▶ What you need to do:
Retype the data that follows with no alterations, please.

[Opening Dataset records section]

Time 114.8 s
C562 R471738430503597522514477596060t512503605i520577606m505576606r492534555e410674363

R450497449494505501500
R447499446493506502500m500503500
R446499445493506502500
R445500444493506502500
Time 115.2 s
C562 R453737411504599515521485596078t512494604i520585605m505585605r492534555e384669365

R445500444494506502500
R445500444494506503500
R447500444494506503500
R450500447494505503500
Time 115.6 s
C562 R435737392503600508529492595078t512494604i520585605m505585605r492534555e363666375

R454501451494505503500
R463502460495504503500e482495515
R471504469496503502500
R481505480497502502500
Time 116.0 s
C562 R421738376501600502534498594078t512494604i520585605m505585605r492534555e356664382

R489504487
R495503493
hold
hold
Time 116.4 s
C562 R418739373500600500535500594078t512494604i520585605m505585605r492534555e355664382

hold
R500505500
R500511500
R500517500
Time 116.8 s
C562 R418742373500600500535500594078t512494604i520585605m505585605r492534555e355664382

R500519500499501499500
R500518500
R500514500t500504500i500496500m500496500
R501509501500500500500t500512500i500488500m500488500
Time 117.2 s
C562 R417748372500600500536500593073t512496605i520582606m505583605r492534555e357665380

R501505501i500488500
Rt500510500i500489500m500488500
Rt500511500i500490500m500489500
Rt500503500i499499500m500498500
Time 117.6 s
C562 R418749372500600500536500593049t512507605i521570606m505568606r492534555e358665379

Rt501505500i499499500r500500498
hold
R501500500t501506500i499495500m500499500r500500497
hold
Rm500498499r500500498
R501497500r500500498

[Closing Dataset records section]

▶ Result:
Time 114.8 s
C562 R471738430503597522514477596060t512503605i520577606m505576606r492534555e410674363

R450497449494505501500
R447499446493506502500m500503500
R446499445493506502500
R445500444493506502500
Time 115.2 s
C562 R453737411504599515521485596078t512494604i520585605m505585605r492534555e384669365

R445500444494506502500
R445500444494506503500
R447500444494506503500
R450500447494505503500
Time 115.6 s
C562 R435737392503600508529492595078t512494604i520585605m505585605r492534555e363666375

R454501451494505503500
R463502460495504503500e482495515
R471504469496503502500
R481505480497502502500
Time 116.0 s
C562 R421738376501600502534498594078t512494604i520585605m505585605r492534555e356664382

R489504487
R495503493
hold
hold
Time 116.4 s
C562 R418739373500600500535500594078t512494604i520585605m505585605r492534555e355664382

hold
R500505500
R500511500
R500517500
Time 116.8 s
C562 R418742373500600500535500594078t512494604i520585605m505585605r492534555e355664382

R500519500499501499500
R500518500
R500514500t500504500i500496500m500496500
R501509501500500500500t500512500i500488500m500488500
Time 117.2 s
C562 R417748372500600500536500593073t512496605i520582606m505583605r492534555e357665380

R501505501i500488500
Rt500510500i500489500m500488500
Rt500511500i500490500m500489500
Rt500503500i499499500m500498500
Time 117.6 s
C562 R418749372500600500536500593049t512507605i521570606m505568606r492534555e358665379

Rt501505500i499499500r500500498
hold
R501500500t501506500i499495500m500499500r500500497
hold
Rm500498499r500500498
R501497500r500500498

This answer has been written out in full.